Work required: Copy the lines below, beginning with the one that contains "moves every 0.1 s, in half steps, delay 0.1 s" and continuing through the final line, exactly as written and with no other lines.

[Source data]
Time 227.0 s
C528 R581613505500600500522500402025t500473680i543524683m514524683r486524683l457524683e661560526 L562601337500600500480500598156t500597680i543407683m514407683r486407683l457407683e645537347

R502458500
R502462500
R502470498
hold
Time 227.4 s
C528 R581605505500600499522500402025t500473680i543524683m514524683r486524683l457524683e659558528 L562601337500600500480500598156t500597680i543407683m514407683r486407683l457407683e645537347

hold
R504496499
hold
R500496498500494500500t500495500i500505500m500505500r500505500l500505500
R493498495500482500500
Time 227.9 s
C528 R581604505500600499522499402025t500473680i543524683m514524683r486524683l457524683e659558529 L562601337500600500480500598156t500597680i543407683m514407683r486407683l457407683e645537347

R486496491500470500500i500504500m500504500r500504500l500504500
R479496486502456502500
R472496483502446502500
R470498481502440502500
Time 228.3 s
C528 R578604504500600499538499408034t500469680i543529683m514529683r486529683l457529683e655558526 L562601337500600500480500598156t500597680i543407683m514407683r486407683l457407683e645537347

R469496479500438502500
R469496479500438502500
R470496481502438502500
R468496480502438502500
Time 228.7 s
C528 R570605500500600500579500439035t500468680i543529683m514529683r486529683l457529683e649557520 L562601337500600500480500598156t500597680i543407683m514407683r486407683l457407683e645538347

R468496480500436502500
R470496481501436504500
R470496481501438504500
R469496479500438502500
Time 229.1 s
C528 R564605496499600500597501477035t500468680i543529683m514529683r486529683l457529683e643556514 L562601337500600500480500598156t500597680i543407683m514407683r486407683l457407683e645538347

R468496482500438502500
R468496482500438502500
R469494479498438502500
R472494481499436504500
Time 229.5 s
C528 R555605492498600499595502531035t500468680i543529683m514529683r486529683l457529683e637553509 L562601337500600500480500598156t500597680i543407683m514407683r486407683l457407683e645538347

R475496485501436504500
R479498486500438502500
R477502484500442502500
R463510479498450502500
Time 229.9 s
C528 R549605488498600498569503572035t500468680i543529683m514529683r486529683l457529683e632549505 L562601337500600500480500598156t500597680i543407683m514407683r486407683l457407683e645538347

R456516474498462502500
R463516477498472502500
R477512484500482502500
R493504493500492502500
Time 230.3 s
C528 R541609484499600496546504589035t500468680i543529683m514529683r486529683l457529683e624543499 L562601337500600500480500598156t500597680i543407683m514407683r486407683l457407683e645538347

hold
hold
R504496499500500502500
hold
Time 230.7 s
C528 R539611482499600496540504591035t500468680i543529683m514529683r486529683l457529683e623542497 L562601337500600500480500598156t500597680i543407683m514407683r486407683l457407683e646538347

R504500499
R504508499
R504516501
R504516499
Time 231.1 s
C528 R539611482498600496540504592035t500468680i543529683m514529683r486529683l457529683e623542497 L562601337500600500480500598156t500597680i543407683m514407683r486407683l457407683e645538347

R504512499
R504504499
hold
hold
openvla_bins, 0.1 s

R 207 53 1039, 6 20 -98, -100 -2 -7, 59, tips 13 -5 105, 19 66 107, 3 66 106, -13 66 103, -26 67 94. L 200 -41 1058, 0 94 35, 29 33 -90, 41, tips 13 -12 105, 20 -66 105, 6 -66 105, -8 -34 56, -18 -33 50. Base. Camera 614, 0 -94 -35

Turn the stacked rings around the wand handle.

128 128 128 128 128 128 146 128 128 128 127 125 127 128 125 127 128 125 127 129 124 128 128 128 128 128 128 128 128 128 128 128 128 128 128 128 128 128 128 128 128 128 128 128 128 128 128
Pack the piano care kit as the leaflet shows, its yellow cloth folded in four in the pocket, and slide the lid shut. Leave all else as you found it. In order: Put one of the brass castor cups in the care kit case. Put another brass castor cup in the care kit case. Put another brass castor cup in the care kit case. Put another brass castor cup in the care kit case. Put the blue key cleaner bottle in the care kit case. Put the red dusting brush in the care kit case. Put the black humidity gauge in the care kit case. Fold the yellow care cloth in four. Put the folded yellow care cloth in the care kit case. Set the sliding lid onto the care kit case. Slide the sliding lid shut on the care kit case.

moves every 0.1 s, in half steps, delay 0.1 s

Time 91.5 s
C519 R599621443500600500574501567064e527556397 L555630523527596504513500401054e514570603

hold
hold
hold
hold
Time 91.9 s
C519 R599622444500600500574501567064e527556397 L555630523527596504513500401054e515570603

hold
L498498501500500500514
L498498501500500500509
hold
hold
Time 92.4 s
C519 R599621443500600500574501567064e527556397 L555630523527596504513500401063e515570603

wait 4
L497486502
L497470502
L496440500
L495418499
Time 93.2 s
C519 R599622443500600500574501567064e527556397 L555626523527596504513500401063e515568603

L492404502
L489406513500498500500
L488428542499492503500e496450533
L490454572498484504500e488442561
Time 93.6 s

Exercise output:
moves every 0.1 s, in half steps, delay 0.1 s

Time 91.5 s
C519 R599621443500600500574501567064e527556397 L555630523527596504513500401054e514570603

hold
hold
hold
hold
Time 91.9 s
C519 R599622444500600500574501567064e527556397 L555630523527596504513500401054e515570603

hold
L498498501500500500514
L498498501500500500509
hold
hold
Time 92.4 s
C519 R599621443500600500574501567064e527556397 L555630523527596504513500401063e515570603

wait 4
L497486502
L497470502
L496440500
L495418499
Time 93.2 s
C519 R599622443500600500574501567064e527556397 L555626523527596504513500401063e515568603

L492404502
L489406513500498500500
L488428542499492503500e496450533
L490454572498484504500e488442561
Time 93.6 s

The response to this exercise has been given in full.